Culture  /  Comparison

The 1968 Fashion Show, the History Lesson Melania Missed

What the First Lady could learn from the fashion show that was supposed to showcase America First fashion.
Mark Wilson/Getty Images

This week marked the 50th anniversary of the first—and only—fashion show ever held in the White House. While the February 29, 1968, event hosted by first lady Lady Bird Johnson has been virtually forgotten today, it received extensive and glowing media coverage at the time. Before the show, organizers and journalists even predicted that it would become an annual occurrence—a permanent fixture on the American fashion calendar along with Press Week and the Party of the Year, now respectively known as New York Fashion Week and the Met Ball.

But the first White House fashion show would be the last. The PR stunt turned into a PR disaster, plagued by bad weather and bad timing (in the middle of the Tet Offensive). It left a swarm of bad feelings in its wake; designers who had been left out lashed out and well-meaning organizers felt stung by complaints that the administration was out of touch, partying while Vietnam burned.

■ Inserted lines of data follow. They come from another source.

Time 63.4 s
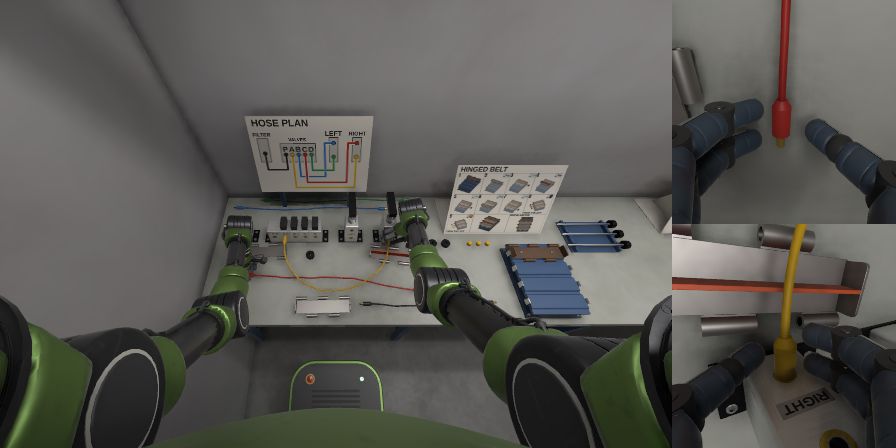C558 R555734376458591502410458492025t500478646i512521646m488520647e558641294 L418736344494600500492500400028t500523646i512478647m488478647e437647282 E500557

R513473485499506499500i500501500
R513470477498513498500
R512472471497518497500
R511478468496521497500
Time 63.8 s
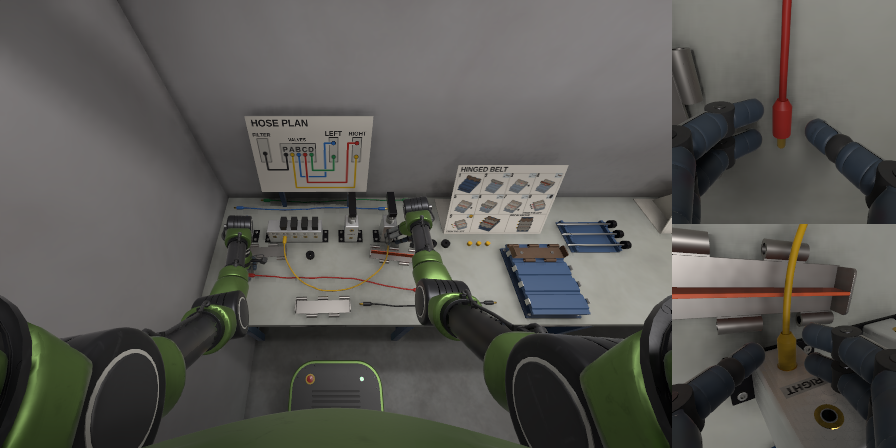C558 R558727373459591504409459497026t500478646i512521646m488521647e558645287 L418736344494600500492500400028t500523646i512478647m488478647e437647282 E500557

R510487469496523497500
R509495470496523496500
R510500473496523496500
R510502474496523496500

Just a month later, on March 31, President Lyndon B. Johnson shocked the country by announcing that he would not seek reelection that fall.

Nevertheless, the Trump White House—in particular, first lady Melania Trump, who rarely wears American designers—could learn something from this ill-begotten intersection of fashion and politics. The 1968 fashion show was the high-water mark of the expectation that Americans buy American-made fashions—especially the first lady, one of the most visible and, presumably, patriotic American women. The decline of the American apparel industry, and all other manufacturing sectors, in the years that followed prompted a similar decline of the Buy American campaign. But the first family still continued to support American garment-makers—until now. Which is why Melania’s America Last outfits make an economic statement as well as a fashion statement.

Of the Trumps’ many deviations from presidential precedent, one of the most unremarked is their complete disregard of the first family’s long-perceived duty to support Seventh Avenue. Donald Trump and his daughter Ivanka openly promote their made-in-China clothing lines while trumpeting “American First” policies; Melania Trump chose American designers for her Inauguration Day wardrobe but has largely eschewed them ever since, a lapse somewhat masked by the relative infrequency of her public appearances.